When to use origin shielding
Use shielding when many POPs can independently request the same uncached object within a short window. Shielding is most valuable for objects that take time to generate or large files with high bandwidth cost. Do not enable shielding for personalized content. If your CDN supports origin shielding with connection reuse choose a shield close to the origin to reduce latency and source bandwidth.
Stale serve and revalidation patterns
Serving stale content while revalidating in background reduces user facing latency and avoids origin spikes from concurrent cache fills. Use the CDN or origin validation mechanisms to allow a short stale period while an asynchronous revalidation happens. Ensure revalidation respects conditional requests and that ETags or last modified headers are reliable.
Measurement and KPIs
Track cache hit ratio overall and by content class, origin request rate, origin bytes served, and latency for cache misses. Instrument cache fills to count the number of distinct objects requested from origin per time window. For sustainability reporting convert bytes transferred and CPU time into energy estimates using your provider or a published conversion factor when available. Keep the same baseline period and control for traffic volume to avoid attributing seasonal traffic changes to configuration changes.
Debugging and safety checks
If cache hit ratio drops after a change first check whether the cache key has been over fragmented. Examine sample request logs to see which headers or query parameters vary. If freshness complaints appear, verify the TTL and any stale while revalidate settings and inspect conditional validation headers from origin to CDN. For origin spikes confirm whether shielding is functioning and whether the shield POP is close enough to the origin to avoid introducing new cross region fetches.
Illustrative example
Consider a sample page type that previously caused many origin fetches because the cache key included an ephemeral query parameter. After whitelisting only the path and a single pagination parameter the cache hit ratio for that page type rose significantly and origin requests for that endpoint fell. As an example calculation for planning purposes imagine an endpoint that previously triggered 1000 origin fetches per hour with an average response size of 400 kilobytes. If changes raise cache hit rate so that only 200 requests per hour go to origin the hourly origin bytes drop from 400 megabytes to 80 megabytes. Use these arithmetic steps to estimate reduced bandwidth and to prioritize changes that return the largest reduction per engineering hour invested.
Operational checklist before any change
Ensure owners for each content class have signed off. Export recent request logs for comparison. Prepare rollback steps and automated alerts for sharp increases in origin load or error rates. Choose a staging domain or a subset of POPs for the initial rollout.
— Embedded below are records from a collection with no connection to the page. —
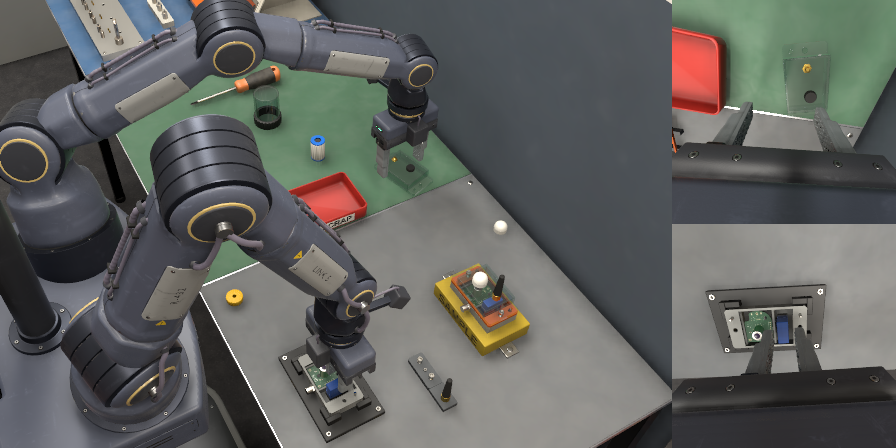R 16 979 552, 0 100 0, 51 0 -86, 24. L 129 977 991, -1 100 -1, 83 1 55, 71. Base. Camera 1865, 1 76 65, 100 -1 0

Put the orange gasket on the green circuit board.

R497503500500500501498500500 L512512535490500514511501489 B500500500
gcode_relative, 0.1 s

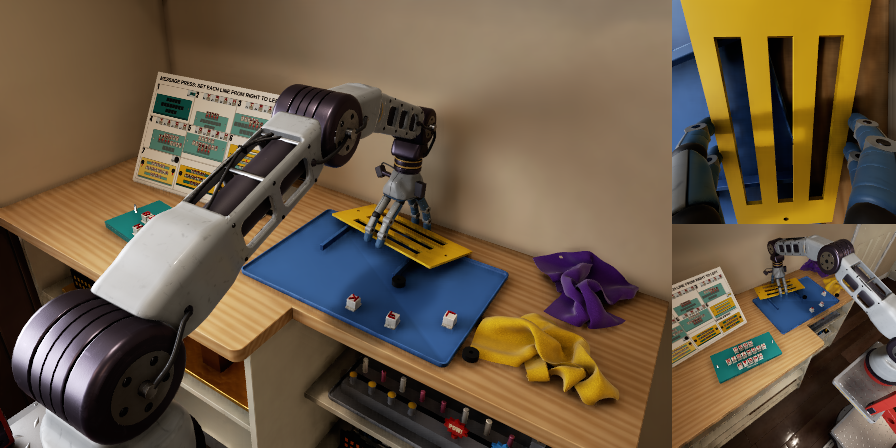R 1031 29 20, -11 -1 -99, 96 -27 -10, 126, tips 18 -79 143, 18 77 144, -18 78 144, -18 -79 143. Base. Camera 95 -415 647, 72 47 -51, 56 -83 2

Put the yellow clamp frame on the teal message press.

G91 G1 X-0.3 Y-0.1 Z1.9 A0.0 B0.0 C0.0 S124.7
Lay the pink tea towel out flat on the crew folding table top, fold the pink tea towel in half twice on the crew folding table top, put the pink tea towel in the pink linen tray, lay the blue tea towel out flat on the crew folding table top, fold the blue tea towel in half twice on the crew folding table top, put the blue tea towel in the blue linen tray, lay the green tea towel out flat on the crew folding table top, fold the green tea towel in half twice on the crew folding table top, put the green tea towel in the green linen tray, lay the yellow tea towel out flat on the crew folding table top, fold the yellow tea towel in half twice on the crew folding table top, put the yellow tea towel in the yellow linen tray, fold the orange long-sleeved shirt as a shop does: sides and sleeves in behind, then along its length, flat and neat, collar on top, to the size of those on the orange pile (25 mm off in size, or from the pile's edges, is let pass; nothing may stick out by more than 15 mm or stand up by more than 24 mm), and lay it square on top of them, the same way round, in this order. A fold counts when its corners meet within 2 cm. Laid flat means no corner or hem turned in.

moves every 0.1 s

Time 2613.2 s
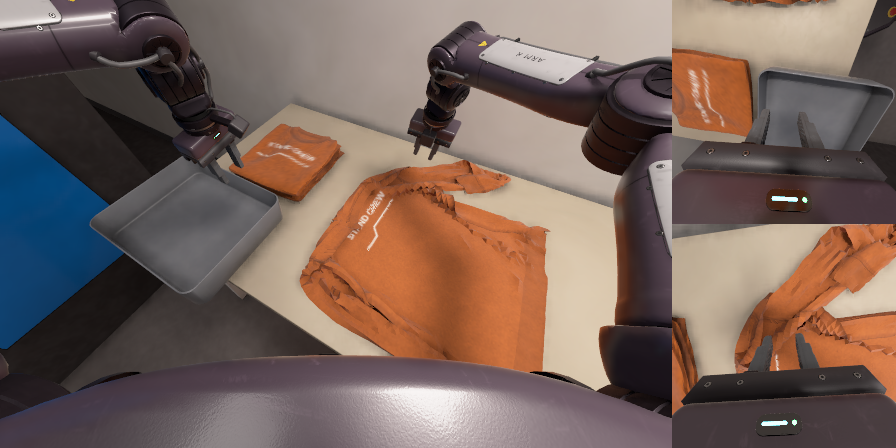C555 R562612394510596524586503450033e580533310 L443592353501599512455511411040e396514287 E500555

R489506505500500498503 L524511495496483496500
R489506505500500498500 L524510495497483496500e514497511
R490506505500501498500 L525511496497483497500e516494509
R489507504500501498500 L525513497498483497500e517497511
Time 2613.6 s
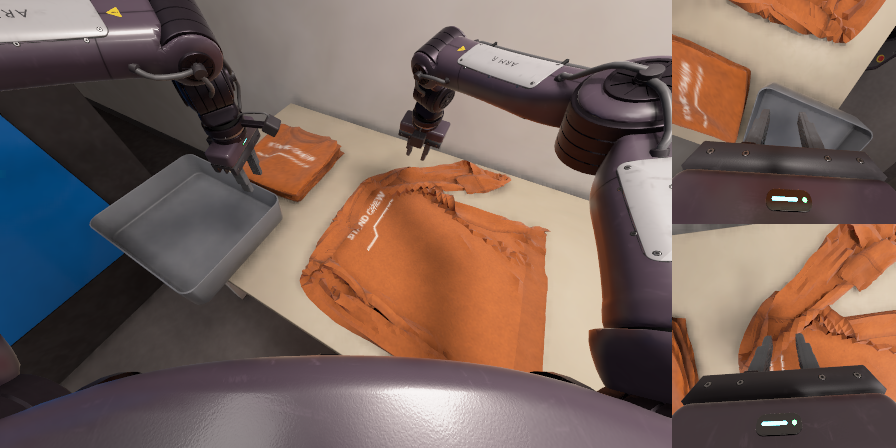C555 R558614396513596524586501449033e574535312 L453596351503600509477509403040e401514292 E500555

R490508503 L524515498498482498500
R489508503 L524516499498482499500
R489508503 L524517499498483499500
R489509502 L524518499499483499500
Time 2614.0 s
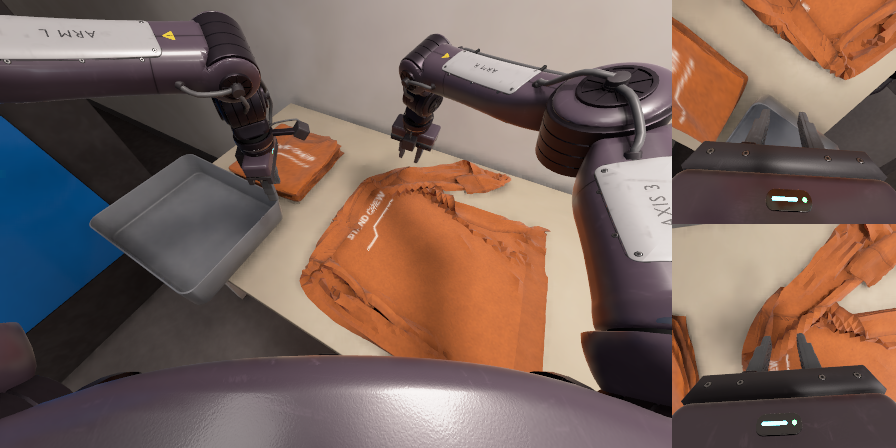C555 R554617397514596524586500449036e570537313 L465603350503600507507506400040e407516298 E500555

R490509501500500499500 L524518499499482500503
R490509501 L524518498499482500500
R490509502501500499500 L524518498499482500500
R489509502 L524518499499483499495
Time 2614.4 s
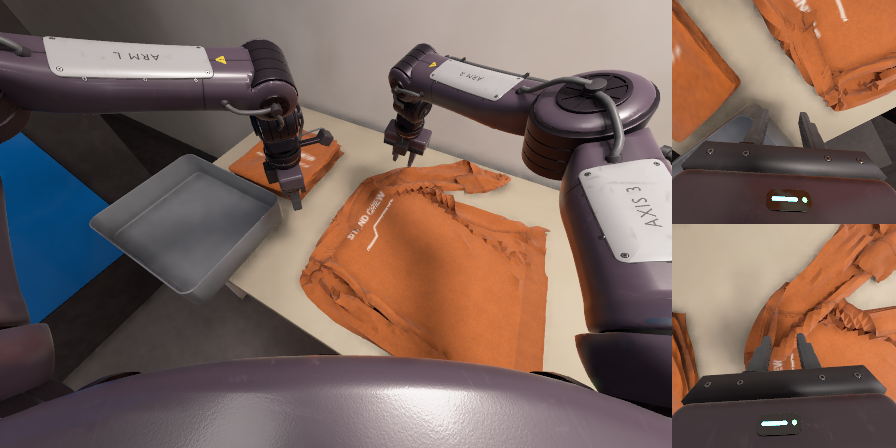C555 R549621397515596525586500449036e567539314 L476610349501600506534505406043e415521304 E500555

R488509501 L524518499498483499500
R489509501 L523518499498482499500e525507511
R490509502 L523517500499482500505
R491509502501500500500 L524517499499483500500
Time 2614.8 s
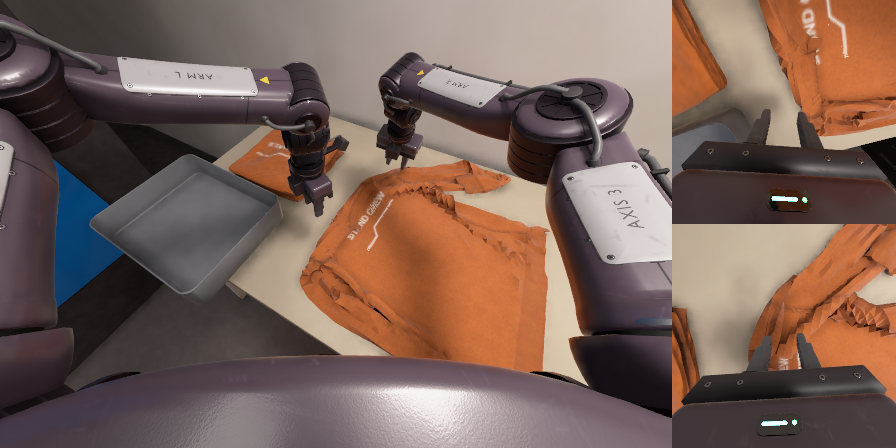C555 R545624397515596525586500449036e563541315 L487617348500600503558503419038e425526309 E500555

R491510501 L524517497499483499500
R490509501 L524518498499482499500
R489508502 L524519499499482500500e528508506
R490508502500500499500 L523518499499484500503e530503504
Document the expected effect on cache hit ratio and the KPI thresholds that will trigger an automatic rollback.
Lessons learned
Conservative defaults and a content class driven approach make changes safer. Simplifying cache keys often yields the largest wins with the least risk. Origin shielding is powerful but should be applied selectively. Measurement is non negotiable. Changes that cannot be validated with clear before and after figures should be paused until proper instrumentation exists.
The approach used here gives teams a repeatable, low friction way to reduce origin work and network transfer while protecting correctness and user experience.